The if-else-break construct you wrote won't work. There are several errors in it and in the rest of the code:

The byte array isn't initialized:

int byte[4];
// If you are here for the first time, byte[0] can be anything
if (byte[0] != 0xff)
    byte[0] = fgetc(inptr);

If a partial match (like 0xFF 0xD8) was found and you use break, the loop continues with the old byte values, causing the infinite loop.

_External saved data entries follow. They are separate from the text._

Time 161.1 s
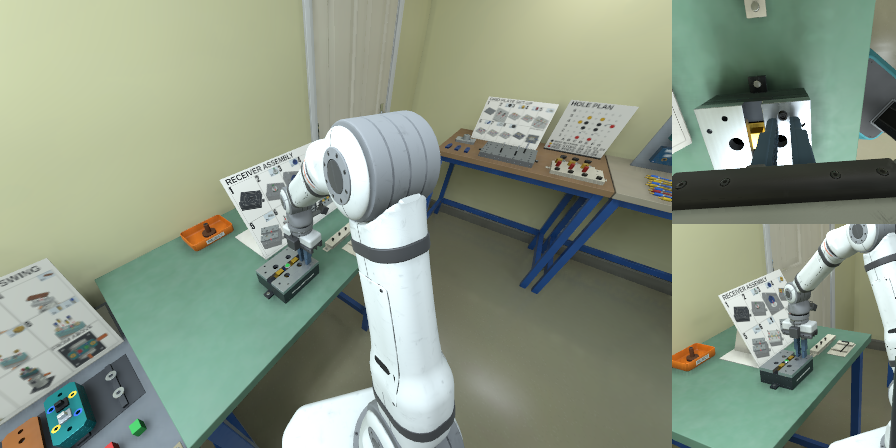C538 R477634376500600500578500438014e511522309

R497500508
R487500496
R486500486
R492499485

Additionally, as H2CO3 mentioned in his comment:

char filename[7];
sprintf(filename, "0%.2d.jpg", writeCounter);

I think this should be like this instead (generating filenames 00.jpg, 01.jpg and so on):

char filename[7];
sprintf(filename, "%02d.jpg", writeCounter);

This also solves the memory corruption you had before (because the old filename occupied more than 7 characters and so memory used by other variables was overwritten as you stated in one of the comments and worked around - this shouldn't be needed anymore:

// replace byte[0] since sprintf seems to make it 0 for some reason
byte[0] = 0xff;

You open the file in text mode, but should actually open it in binary mode like this (thanks @WhozCraig for pointing this out):

FILE *inptr = fopen(READFILE, "rb");

Your second header search routine also won't work:

fread(&pixel, 64, 1, inptr);
if (pixel[0] == 0xff && pixel[1] == 0xd8 && pixel[2] == 0xff && (pixel[3] == 0xe0 || pixel[3] == 0xe1))

It will only catch the sequence at the start of a 64 byte chunk, though it could be anywhere else or across a 64 byte boundary.

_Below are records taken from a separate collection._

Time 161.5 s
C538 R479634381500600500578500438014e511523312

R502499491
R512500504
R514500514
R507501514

As a way to solve your main parsing problem, I suggest using a state variable instead, like this:

int state = 0;
int c;
while (feof(inptr) == 0) {
  c = getc(inptr);
  switch (state) {
    case 0:
      if (c == 0x00) {
        state = 1;
      }
    case 1:
      if (c == 0x01) {
        state = 2;
      } else {
        state = 0;
      }
    case 2:
      if (c == 0x02) {
        state = 3;
      } else {
        state = 0;
      }
    case 3:
      if ((c == 0x03) || (c == 0x04)) {
        // We found 0x00010203 or 0x00010204, place more code here
        state = 4; // Following states can parse data and look for other sequences
      } else {
        state = 0;
      }

    // More states here

    default:
      printf("This shouldn't happen\n");
  }
}

Also note that I replaced fgetc with getc - for some compilers it will be faster because it's buffered - and it has the same syntax as fgetc.

Finally, as Jigsore mentioned in the comments, JPEG parsing actually is more complicated and the sequences you use are two markers combined. The basic marker order and explanations of optional parts can be found in the JPEG specification, Section B.2.1 ff.